Quizás el valor más relevante de este clásico de Ramón Griffero sea que el montaje pueda ser percibido hoy con más esperanza de futuro de lo que era posible en su debut, en 1987.
Porque en la lectura que hace el espectador actual no opera el temible entorno de la dictadura y el estado de sitio, que sí influía en el público que, hace 30 años, fue a ver una propuesta donde Chile se mostraba como una morgue.
Asistir esa vez a la sala El Trolley se consideró un acto artístico y político de resistencia antidictatorial, porque se registraba el horror y se impedía el olvido.
Hoy la obra destaca por su vigencia artística, imágenes que emanan de un espacio único con rincones que conviven en escena y configuran un solo soporte junto con el texto y su historia.
Una propuesta humanista en lo ideológico sobre la historia reciente de Chile, con personas en un punto de inflexión vital, en una frontera en la que coexisten lo desquiciado y lo horroroso con sueños e ilusiones.
Complicidad y dignidad
El espacio y la influencia que ejerce en escena define la dramaturgia de Ramón Griffero y su compañía Teatro de Fin de Siglo (“Historias de un galpón abandonado” (1984), “Cinema Uttopia” (1985).
En “99-La Morgue” conviven funcionarios estatales con cadáveres que gritan sus historias personales.
Son cuerpos torturados cuya muerte evidente su director intenta ocultar con actas falsas, al parecer, por órdenes superiores.
En el otro extremo están los funcionarios y sus vidas, algunos cómplices y cobardes, otros que quieren sobrevivir con dignidad y sentido.

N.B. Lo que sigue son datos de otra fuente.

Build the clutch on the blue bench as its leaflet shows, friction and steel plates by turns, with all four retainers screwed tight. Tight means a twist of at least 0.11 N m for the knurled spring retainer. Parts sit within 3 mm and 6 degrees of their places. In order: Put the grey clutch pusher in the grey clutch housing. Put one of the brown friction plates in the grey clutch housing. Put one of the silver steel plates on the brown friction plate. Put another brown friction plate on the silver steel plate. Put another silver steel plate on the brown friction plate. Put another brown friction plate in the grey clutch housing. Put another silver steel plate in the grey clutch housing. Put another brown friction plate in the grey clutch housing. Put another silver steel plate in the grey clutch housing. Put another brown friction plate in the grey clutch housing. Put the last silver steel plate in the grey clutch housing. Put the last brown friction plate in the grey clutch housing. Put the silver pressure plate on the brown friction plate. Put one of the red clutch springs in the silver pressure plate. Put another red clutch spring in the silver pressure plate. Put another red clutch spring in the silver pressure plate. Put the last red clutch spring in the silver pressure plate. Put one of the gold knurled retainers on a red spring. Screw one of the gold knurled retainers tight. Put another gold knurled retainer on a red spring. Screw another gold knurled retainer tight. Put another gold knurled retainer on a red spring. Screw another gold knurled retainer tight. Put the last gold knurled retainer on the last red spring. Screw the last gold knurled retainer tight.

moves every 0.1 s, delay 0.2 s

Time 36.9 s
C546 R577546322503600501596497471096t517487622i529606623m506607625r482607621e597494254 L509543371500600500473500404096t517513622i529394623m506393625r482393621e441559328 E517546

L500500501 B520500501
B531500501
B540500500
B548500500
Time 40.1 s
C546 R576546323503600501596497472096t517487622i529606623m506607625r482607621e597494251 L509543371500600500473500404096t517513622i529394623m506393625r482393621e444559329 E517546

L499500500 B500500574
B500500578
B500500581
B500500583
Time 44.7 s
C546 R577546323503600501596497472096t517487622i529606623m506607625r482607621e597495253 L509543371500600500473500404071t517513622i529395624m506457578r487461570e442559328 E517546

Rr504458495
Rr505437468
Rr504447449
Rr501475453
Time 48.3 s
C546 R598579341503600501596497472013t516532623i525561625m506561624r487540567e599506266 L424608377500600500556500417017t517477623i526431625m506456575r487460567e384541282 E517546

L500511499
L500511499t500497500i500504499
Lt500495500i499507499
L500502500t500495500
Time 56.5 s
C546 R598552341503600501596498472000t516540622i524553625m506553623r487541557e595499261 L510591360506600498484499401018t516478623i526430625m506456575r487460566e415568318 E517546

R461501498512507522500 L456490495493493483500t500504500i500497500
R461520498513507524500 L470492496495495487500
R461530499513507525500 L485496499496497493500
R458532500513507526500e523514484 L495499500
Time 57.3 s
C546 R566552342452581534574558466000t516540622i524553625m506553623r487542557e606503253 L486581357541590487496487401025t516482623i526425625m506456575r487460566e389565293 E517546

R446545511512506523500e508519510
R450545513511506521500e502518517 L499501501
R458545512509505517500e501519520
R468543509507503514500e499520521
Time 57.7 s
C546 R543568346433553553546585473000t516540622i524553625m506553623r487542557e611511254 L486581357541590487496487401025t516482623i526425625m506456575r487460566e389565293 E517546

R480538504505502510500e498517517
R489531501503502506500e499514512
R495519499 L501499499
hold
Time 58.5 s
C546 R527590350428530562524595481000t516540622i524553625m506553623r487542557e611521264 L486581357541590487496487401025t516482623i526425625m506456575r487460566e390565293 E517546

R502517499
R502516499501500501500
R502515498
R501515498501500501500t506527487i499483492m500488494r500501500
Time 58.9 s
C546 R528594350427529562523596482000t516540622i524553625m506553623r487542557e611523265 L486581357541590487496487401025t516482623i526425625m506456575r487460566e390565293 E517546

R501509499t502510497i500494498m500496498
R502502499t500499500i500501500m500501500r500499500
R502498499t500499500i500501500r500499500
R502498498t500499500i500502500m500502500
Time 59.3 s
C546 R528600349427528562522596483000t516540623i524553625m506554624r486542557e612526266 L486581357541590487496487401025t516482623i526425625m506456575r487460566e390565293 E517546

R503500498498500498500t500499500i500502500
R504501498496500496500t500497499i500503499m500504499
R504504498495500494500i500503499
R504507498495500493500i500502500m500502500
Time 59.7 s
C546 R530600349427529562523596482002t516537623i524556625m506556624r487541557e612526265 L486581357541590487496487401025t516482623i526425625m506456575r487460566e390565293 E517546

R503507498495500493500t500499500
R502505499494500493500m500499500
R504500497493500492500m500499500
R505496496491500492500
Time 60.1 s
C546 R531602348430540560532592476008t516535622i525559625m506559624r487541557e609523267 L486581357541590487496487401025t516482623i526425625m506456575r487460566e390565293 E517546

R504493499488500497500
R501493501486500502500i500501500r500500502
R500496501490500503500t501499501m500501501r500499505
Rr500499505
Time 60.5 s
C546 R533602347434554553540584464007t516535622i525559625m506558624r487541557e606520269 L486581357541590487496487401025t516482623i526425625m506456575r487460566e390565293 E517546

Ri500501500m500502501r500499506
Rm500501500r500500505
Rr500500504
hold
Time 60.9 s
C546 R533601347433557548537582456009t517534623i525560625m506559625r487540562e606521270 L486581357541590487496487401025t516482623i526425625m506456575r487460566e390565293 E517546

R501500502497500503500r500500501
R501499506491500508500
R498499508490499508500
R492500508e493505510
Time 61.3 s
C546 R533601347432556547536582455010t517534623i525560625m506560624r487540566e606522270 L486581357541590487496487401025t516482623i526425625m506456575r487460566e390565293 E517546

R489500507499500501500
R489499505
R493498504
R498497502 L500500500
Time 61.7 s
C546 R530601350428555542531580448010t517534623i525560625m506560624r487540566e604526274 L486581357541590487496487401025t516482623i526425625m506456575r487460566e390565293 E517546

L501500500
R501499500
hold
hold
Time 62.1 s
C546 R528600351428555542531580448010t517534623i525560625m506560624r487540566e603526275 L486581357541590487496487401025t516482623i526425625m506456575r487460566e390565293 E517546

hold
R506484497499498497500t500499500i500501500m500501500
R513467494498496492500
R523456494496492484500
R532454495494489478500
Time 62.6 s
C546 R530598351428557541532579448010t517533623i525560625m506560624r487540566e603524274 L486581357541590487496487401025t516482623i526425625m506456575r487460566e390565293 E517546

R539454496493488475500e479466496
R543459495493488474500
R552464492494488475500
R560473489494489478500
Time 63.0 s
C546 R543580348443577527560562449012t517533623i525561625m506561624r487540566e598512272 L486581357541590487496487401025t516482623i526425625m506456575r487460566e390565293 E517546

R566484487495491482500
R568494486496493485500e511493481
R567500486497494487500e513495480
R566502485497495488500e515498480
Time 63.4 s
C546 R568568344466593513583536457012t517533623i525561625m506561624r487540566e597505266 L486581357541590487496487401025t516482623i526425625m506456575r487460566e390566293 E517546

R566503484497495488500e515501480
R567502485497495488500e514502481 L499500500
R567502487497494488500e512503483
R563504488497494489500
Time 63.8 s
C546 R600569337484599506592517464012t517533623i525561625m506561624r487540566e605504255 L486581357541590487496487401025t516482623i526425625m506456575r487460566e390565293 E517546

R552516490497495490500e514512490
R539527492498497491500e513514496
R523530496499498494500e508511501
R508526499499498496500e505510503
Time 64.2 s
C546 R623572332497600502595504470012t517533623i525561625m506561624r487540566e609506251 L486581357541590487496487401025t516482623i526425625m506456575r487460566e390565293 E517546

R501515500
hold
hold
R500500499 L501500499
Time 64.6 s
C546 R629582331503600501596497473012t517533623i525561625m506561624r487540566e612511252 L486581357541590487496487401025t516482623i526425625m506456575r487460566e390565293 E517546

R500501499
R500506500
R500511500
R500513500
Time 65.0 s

A este universo se suma el mundo exterior, que entra y sale, mientras las diversas puertas se abren y se cierran a las intimidades de los funcionarios.
Cada cual con una procesión que va por dentro y por fuera: la búsqueda de familiares desaparecidos, la distorsionada apelación a lo divino (cantos evangélicos y apariciones de la Virgen), mucha locura, ingenuidad y ternura.
También el intento de ocultar la verdad y las fisuras que se producen cuando gramos de conciencia y respeto se filtran en algunas cabezas, además de necesidad de recuperar sueños y construir futuro.
En el diseño integral de Javiera Torres que aporta la escenografía maciza e intimidante de una morgue, llama la atención el segmento en altura que se “despega” de la estructura para exhibir un balcón prostibulario, vinculado a la vida de un personaje.
Son imágenes que se asocian a un elenco versátil que entrega sus textos con creíble intensidad, humanidad e intención poética, todo traspasado por la música de Alejandro Miranda que eleva espiritualmente y la iluminación de Guillermo Ganga que construye trazas desde lo siniestro hasta lo alegre.
En un sentido general, el relato propone al cuerpo humano como protagonista, un auténtico enlace entre la naturaleza y la historia, un mapa donde alojan y se desarrollan todos los sentimientos.
Sala Camilo Henríquez. Amunátegui 31. Viernes y sábado, 20. 30; domingo 19.30 horas. Entrada general $ 6.000; estudiantes y tercera edad $ 4.000. Hasta el 4 de Septiembre.